There is so much competition that the pull effect seems negligible with no special difference between products/ services. So the objective of ad is to push the product, in your face, to win over the competition. A zero sum game.

Thus with the push undergoing a change, pull has become even more customer-centric and a two way process compared to the earlier passive one way. The new pull, rather than just saying good things about you, lets users experience it first hand and then buy the product/ service. As mentioned earlier, customer engagement would be easier with social networking sites for the young target audience but reaching the un-tech savvy customers would be the real marketing challenge.

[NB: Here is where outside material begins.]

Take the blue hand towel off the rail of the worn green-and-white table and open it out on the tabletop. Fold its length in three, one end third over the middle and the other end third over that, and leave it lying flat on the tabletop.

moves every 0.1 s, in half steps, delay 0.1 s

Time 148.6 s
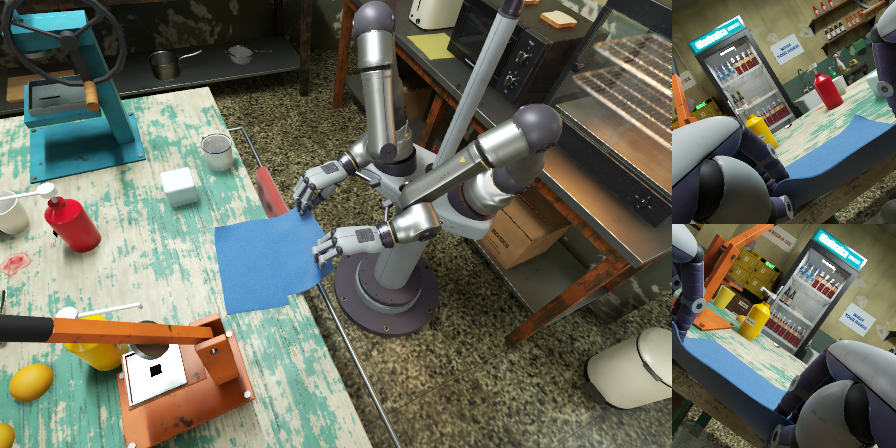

Saturday, October 24, 2009

Lux- the ‘not-so-premium’ brand:


Brand building happens over a period of time. It takes even more time if it is a premium brand. For a brand to scale up is desirable but it isn’t easy, for a brand to scale down isn’t a very good strategy unless the product has become obsolete due to technology or any other factor beyond the control of the brand manager. Scaling down is much more undesirable if it is a premium brand.

Aspirational aspect of the human psyche gives the brand the ‘premium’ effect. Till the time this aspiration to own the brand holds good; the brand retains its premium positioning in the mind of the consumer. A classic case of scaling down resulting in disaster is the Daewoo Cielo car brand in late 1990s. Sudden reduction in price made the car positioning from luxury segment to mid-level segment. The result was complete hara-kiri.

Similar is the case happening with Lux, Hindustan Unilever’s premium soap. Lux has been going through a tough time with many competitors in the same segment. Peers and Dove (cannibalization), Fiama Di Willis et al. Lux’ market share has taken a beating. Lux celebrated its 75 years in 2005 with a special ad featuring Shah Rukh Khan and 4 Bollywood actresses, Hema Malini, Sridevi, Juhi Chawla and Kareena Kapoor who have endorsed the brand at some point of time. This shows the power of Lux to get such star power in the ad. No other brand can boast of such lineage of endorsers. Lux is considered such as premium brand that a Bollywood actress is assumed to have arrived on stage when she endorses Lux.

The latest endorses is former Miss World Ms. Priyanka Chopra. Like they say a ‘Bond girl’, we can say ‘Lux girl’ for all these ladies. With this new ad, Lux has scaled down with a soap for Rs. 10/-. Thus immediately the premium positioning is lost when you can get a Lux for such a low cost. The aspiration for the middle and lower class of the populace is realized resulting in increased sales in the short term but in the long term, the affluent ladies would resist from using it.

The ad itself is pale in comparison to the sophisticated ads done earlier. The first thing that strikes you is the song used in the background. It’s a copy of the ‘Dus Bahane’ number from the Bollywood movie ‘Dus’. For a brand as renowned as Lux and its parent company being Hindustan Unilever, we expect an original sound track, not a straight rip-off. Priyanka Chopra could have been sued in a much better way.

A loser ad and loser strategy with nothing to gain but everything to lose.